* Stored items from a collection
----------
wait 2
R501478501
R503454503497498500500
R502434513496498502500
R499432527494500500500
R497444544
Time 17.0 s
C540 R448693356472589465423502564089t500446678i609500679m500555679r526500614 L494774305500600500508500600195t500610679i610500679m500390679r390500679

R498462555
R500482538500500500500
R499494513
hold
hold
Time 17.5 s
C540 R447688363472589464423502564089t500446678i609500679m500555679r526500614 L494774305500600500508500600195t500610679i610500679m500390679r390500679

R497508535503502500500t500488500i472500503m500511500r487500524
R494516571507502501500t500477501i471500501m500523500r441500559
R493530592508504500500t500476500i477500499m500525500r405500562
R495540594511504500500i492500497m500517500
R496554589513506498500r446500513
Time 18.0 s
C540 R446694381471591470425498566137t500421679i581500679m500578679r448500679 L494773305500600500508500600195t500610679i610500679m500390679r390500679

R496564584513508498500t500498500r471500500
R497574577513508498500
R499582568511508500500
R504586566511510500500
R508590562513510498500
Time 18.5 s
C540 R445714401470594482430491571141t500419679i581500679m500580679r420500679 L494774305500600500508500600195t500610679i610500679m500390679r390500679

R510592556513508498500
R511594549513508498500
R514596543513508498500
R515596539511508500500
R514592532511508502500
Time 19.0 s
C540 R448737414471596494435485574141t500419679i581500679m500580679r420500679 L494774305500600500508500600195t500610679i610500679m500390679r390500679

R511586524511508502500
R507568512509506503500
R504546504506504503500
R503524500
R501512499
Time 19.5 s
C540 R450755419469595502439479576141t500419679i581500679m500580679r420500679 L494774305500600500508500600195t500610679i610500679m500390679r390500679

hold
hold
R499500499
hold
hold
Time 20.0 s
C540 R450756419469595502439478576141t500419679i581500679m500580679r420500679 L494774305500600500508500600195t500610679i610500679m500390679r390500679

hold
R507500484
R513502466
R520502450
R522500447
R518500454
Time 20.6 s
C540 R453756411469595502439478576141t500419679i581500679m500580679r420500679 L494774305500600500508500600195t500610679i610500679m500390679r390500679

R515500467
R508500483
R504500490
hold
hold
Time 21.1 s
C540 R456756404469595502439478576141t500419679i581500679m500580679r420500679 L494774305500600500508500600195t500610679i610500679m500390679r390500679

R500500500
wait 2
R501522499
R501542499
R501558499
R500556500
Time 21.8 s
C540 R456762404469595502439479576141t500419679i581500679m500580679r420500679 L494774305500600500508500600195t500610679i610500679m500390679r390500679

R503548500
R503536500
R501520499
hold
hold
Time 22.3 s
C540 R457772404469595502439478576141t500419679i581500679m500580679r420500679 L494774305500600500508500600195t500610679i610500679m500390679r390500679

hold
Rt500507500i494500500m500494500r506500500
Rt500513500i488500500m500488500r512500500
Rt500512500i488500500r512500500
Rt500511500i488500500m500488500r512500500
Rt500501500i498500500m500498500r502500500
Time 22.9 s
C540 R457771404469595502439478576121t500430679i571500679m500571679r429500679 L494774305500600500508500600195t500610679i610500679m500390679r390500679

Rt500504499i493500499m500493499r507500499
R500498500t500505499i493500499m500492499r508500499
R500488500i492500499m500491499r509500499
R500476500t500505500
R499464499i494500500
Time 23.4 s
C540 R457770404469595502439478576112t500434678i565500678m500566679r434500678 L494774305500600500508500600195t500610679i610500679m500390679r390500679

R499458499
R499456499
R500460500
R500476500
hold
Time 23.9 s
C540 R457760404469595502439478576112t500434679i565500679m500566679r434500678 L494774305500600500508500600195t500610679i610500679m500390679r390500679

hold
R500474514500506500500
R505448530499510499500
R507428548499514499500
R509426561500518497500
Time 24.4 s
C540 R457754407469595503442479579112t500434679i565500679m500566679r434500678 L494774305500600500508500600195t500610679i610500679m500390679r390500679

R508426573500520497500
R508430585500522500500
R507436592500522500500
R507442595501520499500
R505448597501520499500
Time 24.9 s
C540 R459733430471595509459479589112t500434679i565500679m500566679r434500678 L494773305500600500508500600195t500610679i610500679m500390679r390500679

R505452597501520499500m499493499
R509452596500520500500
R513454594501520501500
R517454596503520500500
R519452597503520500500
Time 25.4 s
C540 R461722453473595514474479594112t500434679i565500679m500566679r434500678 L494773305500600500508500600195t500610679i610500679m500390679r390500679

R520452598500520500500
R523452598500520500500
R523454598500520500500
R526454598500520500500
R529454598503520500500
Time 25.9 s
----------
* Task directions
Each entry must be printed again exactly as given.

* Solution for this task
wait 2
R501478501
R503454503497498500500
R502434513496498502500
R499432527494500500500
R497444544
Time 17.0 s
C540 R448693356472589465423502564089t500446678i609500679m500555679r526500614 L494774305500600500508500600195t500610679i610500679m500390679r390500679

R498462555
R500482538500500500500
R499494513
hold
hold
Time 17.5 s
C540 R447688363472589464423502564089t500446678i609500679m500555679r526500614 L494774305500600500508500600195t500610679i610500679m500390679r390500679

R497508535503502500500t500488500i472500503m500511500r487500524
R494516571507502501500t500477501i471500501m500523500r441500559
R493530592508504500500t500476500i477500499m500525500r405500562
R495540594511504500500i492500497m500517500
R496554589513506498500r446500513
Time 18.0 s
C540 R446694381471591470425498566137t500421679i581500679m500578679r448500679 L494773305500600500508500600195t500610679i610500679m500390679r390500679

R496564584513508498500t500498500r471500500
R497574577513508498500
R499582568511508500500
R504586566511510500500
R508590562513510498500
Time 18.5 s
C540 R445714401470594482430491571141t500419679i581500679m500580679r420500679 L494774305500600500508500600195t500610679i610500679m500390679r390500679

R510592556513508498500
R511594549513508498500
R514596543513508498500
R515596539511508500500
R514592532511508502500
Time 19.0 s
C540 R448737414471596494435485574141t500419679i581500679m500580679r420500679 L494774305500600500508500600195t500610679i610500679m500390679r390500679

R511586524511508502500
R507568512509506503500
R504546504506504503500
R503524500
R501512499
Time 19.5 s
C540 R450755419469595502439479576141t500419679i581500679m500580679r420500679 L494774305500600500508500600195t500610679i610500679m500390679r390500679

hold
hold
R499500499
hold
hold
Time 20.0 s
C540 R450756419469595502439478576141t500419679i581500679m500580679r420500679 L494774305500600500508500600195t500610679i610500679m500390679r390500679

hold
R507500484
R513502466
R520502450
R522500447
R518500454
Time 20.6 s
C540 R453756411469595502439478576141t500419679i581500679m500580679r420500679 L494774305500600500508500600195t500610679i610500679m500390679r390500679

R515500467
R508500483
R504500490
hold
hold
Time 21.1 s
C540 R456756404469595502439478576141t500419679i581500679m500580679r420500679 L494774305500600500508500600195t500610679i610500679m500390679r390500679

R500500500
wait 2
R501522499
R501542499
R501558499
R500556500
Time 21.8 s
C540 R456762404469595502439479576141t500419679i581500679m500580679r420500679 L494774305500600500508500600195t500610679i610500679m500390679r390500679

R503548500
R503536500
R501520499
hold
hold
Time 22.3 s
C540 R457772404469595502439478576141t500419679i581500679m500580679r420500679 L494774305500600500508500600195t500610679i610500679m500390679r390500679

hold
Rt500507500i494500500m500494500r506500500
Rt500513500i488500500m500488500r512500500
Rt500512500i488500500r512500500
Rt500511500i488500500m500488500r512500500
Rt500501500i498500500m500498500r502500500
Time 22.9 s
C540 R457771404469595502439478576121t500430679i571500679m500571679r429500679 L494774305500600500508500600195t500610679i610500679m500390679r390500679

Rt500504499i493500499m500493499r507500499
R500498500t500505499i493500499m500492499r508500499
R500488500i492500499m500491499r509500499
R500476500t500505500
R499464499i494500500
Time 23.4 s
C540 R457770404469595502439478576112t500434678i565500678m500566679r434500678 L494774305500600500508500600195t500610679i610500679m500390679r390500679

R499458499
R499456499
R500460500
R500476500
hold
Time 23.9 s
C540 R457760404469595502439478576112t500434679i565500679m500566679r434500678 L494774305500600500508500600195t500610679i610500679m500390679r390500679

hold
R500474514500506500500
R505448530499510499500
R507428548499514499500
R509426561500518497500
Time 24.4 s
C540 R457754407469595503442479579112t500434679i565500679m500566679r434500678 L494774305500600500508500600195t500610679i610500679m500390679r390500679

R508426573500520497500
R508430585500522500500
R507436592500522500500
R507442595501520499500
R505448597501520499500
Time 24.9 s
C540 R459733430471595509459479589112t500434679i565500679m500566679r434500678 L494773305500600500508500600195t500610679i610500679m500390679r390500679

R505452597501520499500m499493499
R509452596500520500500
R513454594501520501500
R517454596503520500500
R519452597503520500500
Time 25.4 s
C540 R461722453473595514474479594112t500434679i565500679m500566679r434500678 L494773305500600500508500600195t500610679i610500679m500390679r390500679

R520452598500520500500
R523452598500520500500
R523454598500520500500
R526454598500520500500
R529454598503520500500
Time 25.9 s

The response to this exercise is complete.